What she didn’t understand was how Amos had been able to find this god’s favor. He who had militarized his people—armed them with icy glares, boom-cannons, ships that could survive the tumultuous gray waters, and His leather-bound instruction—and led them to bounty. And what bounty meant to them was everything: not just the land, but the trees, the animals, the voices, the children. This god had expressed nothing but disdain for them and yet, here it was, fully shining on Amos in such a way that he paid her hand, which was held there by the voices and the shadows, no heed.
“Don’t cross these bones!” Maggie said loudly, not caring, for the moment, who heard her.
Amos continued to walk toward the Big House. Maggie’s mouth dropped. She moved back some. Quickly, she picked up a stick and drew a circle with an X inside it, then spit. Amos continued right past it. Stunned, she scuttled back even more. She reached into her apron pocket and pulled out a pouch. Inside it was rock salt. She threw it on the ground in front of Amos and finally, he stopped.
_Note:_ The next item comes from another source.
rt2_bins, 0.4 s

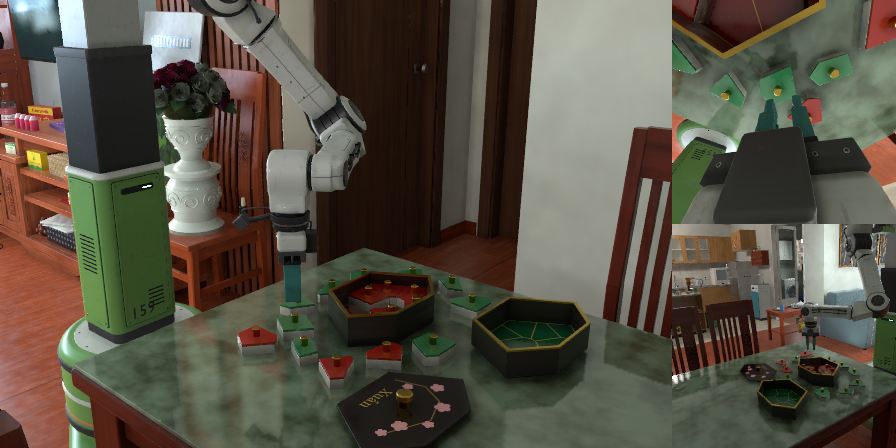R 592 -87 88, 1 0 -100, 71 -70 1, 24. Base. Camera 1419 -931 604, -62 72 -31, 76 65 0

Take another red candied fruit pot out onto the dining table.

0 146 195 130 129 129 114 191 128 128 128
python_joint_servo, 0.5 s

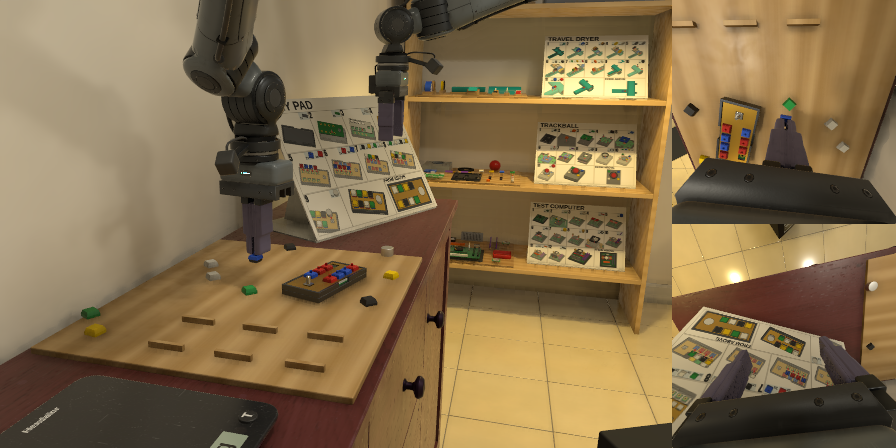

He looked down at the pouch in front of his feet.
“Cross that and not near none of us can stop what happens next,” Maggie said.
“I shoulda known you was the dark cloud,” Amos said calmly. “This a mistake, Mag. I ain’t got no quarrel with you.”
“What you finna do—I got a quarrel with that.” She put her hands on her hips.
“I been patient. I tried to . . .”
“‘Patient’? You talking they words now; talk ours.”
Amos swatted away a fly, or maybe it was Maggie’s words. In either event, his hand went up by his face in a flurry. When he finally came to a stop, Maggie eyed him up and down.